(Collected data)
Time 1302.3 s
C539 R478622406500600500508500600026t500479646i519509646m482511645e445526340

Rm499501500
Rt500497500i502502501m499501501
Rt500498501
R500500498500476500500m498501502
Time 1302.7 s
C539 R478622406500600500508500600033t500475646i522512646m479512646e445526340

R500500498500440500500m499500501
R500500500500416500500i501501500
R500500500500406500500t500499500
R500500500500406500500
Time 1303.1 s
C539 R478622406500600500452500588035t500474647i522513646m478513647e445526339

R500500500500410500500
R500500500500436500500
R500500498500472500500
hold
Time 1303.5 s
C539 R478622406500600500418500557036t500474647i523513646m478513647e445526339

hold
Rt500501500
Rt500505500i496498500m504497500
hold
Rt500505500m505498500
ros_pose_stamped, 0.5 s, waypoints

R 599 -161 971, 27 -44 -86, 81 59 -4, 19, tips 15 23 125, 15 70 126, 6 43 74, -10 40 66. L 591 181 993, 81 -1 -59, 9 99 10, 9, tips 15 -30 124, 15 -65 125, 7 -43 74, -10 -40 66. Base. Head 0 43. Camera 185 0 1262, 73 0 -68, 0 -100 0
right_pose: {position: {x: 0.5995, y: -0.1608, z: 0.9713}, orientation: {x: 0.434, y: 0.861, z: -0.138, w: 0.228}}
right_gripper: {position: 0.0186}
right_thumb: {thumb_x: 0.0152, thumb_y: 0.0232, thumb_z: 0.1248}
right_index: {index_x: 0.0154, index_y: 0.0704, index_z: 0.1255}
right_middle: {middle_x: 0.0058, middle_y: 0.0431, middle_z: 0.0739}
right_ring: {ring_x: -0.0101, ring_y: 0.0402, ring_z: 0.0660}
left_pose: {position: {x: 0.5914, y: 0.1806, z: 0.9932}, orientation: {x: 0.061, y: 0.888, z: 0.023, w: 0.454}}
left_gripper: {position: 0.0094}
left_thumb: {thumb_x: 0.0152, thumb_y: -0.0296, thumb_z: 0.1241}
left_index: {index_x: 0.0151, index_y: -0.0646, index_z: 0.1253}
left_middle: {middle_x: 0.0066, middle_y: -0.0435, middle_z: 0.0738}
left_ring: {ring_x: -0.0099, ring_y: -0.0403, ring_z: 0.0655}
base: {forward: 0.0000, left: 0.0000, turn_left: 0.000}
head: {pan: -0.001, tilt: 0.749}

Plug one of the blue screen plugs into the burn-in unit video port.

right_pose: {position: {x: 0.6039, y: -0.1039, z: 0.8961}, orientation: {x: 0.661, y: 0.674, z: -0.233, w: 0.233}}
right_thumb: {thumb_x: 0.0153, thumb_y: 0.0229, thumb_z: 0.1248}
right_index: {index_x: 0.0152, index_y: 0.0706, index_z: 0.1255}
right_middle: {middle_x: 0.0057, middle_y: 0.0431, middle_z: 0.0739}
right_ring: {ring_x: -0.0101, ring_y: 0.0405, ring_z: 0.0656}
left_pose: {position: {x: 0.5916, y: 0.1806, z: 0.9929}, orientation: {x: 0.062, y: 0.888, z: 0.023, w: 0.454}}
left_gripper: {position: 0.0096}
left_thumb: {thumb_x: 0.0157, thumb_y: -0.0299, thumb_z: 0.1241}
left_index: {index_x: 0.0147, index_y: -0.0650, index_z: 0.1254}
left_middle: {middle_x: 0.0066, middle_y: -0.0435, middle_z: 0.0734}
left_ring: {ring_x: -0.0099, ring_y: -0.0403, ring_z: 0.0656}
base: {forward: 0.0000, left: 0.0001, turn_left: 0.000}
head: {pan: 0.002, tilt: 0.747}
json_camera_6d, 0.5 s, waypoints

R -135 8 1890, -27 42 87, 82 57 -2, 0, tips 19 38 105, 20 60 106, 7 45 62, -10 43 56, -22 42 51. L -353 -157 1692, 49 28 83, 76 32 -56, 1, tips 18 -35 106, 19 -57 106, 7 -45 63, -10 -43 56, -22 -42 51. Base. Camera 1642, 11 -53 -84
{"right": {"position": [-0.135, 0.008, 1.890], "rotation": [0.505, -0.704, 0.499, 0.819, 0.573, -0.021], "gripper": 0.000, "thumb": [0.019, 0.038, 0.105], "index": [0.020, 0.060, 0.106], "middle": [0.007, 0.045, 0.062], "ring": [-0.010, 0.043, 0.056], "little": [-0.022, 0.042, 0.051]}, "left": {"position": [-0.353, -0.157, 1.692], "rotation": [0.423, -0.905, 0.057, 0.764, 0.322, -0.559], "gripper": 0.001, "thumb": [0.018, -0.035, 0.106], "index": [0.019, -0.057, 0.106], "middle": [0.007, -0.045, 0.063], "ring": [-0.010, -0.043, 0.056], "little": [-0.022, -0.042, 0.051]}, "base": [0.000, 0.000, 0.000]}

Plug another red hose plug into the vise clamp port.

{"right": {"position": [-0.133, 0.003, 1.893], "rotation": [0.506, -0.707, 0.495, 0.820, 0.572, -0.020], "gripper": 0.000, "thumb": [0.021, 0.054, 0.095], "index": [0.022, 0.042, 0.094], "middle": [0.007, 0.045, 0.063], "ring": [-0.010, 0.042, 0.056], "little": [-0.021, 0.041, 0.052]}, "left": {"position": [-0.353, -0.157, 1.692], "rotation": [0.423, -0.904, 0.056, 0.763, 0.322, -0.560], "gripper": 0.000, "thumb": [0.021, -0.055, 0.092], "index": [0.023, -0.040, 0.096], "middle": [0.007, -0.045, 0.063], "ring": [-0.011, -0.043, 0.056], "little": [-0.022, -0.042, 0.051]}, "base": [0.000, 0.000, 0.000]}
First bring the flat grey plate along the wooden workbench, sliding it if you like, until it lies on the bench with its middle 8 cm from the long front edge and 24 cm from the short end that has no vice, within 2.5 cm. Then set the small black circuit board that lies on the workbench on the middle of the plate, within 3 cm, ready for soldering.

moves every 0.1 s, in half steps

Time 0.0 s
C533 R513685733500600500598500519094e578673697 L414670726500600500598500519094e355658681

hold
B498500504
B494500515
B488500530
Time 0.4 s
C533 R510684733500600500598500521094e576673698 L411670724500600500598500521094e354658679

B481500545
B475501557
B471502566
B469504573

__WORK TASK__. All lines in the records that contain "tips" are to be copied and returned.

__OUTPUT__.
R 599 -161 971, 27 -44 -86, 81 59 -4, 19, tips 15 23 125, 15 70 126, 6 43 74, -10 40 66. L 591 181 993, 81 -1 -59, 9 99 10, 9, tips 15 -30 124, 15 -65 125, 7 -43 74, -10 -40 66. Base. Head 0 43. Camera 185 0 1262, 73 0 -68, 0 -100 0
R -135 8 1890, -27 42 87, 82 57 -2, 0, tips 19 38 105, 20 60 106, 7 45 62, -10 43 56, -22 42 51. L -353 -157 1692, 49 28 83, 76 32 -56, 1, tips 18 -35 106, 19 -57 106, 7 -45 63, -10 -43 56, -22 -42 51. Base. Camera 1642, 11 -53 -84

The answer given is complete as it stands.